Australia and New Zealand plan first day-night Test match in 2015

England and New Zealand play under lights at Eden Park in 2002
Test cricket has been played under lights before, such as during England's tour of New Zealand in 2002

Australia and New Zealand are planning to play the first day-night Test match in November 2015.

The venue, in Australia, is yet to be decided but the match will not be the traditional Boxing Day Test in Melbourne or New Year's Test in Sydney.

"The challenge is to try to make Test cricket more accessible for fans," said Cricket Australia chief executive James Sutherland.

The move could lead to the introduction of a pink ball to be used under lights.

The International Cricket Council has previously backed the idea of nations working together to stage day-night Test matches.

"We are serious about pushing ahead with the concept of day-night Test cricket," said Sutherland. "We feel it will only strengthen the position and possibilities for Test cricket in many parts of the world.

"There are many Test matches played during non-holiday periods when adults are at work and kids are at school. That's not an ideal way to promote the highest form of the game.

"We're not talking about playing the Boxing Day Test or New Year's Test at night. The summer holiday period in Australia really lends itself to Tests, but at other times of the year it can be difficult for fans to attend or watch Test matches."
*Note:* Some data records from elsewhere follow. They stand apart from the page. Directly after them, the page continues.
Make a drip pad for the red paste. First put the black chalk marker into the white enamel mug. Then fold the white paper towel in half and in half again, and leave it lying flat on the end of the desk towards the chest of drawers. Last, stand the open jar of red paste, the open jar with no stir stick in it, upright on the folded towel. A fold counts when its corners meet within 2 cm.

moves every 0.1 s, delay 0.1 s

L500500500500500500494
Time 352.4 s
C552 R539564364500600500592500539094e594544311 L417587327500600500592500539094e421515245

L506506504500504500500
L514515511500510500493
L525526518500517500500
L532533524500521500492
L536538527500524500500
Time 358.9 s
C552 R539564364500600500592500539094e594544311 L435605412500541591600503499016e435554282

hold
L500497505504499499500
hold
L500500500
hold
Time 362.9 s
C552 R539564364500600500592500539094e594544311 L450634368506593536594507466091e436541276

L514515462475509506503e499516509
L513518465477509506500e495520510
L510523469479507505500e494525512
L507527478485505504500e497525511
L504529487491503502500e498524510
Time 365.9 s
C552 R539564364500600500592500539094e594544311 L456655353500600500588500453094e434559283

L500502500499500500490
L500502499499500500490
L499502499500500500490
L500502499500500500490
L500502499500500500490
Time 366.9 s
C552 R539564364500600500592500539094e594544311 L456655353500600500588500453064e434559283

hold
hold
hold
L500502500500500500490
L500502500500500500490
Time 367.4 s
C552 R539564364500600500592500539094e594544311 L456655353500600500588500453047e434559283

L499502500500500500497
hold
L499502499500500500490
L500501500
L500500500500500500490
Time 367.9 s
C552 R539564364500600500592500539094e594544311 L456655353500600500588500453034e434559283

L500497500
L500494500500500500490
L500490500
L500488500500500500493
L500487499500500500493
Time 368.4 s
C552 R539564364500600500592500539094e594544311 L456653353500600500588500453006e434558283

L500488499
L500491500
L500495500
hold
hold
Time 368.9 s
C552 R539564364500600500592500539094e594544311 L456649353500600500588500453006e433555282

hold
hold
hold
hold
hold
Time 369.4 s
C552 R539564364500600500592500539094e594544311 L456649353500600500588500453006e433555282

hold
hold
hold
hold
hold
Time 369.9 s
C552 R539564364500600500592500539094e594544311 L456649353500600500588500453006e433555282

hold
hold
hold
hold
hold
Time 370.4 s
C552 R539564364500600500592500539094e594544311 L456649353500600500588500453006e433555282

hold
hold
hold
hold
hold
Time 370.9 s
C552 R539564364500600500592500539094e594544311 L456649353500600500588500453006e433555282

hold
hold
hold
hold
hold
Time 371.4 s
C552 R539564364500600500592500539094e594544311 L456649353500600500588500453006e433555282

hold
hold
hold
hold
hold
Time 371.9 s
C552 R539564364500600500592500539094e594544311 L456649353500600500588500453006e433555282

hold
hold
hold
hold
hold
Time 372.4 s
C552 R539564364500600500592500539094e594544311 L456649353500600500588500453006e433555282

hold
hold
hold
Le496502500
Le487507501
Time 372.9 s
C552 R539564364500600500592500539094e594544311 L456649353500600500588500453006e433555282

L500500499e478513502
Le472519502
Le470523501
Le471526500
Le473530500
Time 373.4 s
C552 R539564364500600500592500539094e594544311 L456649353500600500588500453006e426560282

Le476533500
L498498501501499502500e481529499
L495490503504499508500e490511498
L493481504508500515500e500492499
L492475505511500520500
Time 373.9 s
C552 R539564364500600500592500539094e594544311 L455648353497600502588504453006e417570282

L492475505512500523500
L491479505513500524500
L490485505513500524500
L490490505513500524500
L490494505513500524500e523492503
White said the two nations would continue to work together to develop a pink ball suitable for Test conditions.

"Ensuring the ball behaves as closely as possible to the red ball is vital for the success of this initiative," he said.

ICC chief executive David Richardson gave his backing to the plans.

"The discussion on day-night Tests started in 2008 and I'm pleased that we are now at a stage where two of our members are contemplating playing the first ever day-night Test," he said.

"The MCC and some of our members, including Cricket Australia, have trialled pink balls in different conditions and the feedback indicates that significant improvements have been made to the quality of the ball," he added.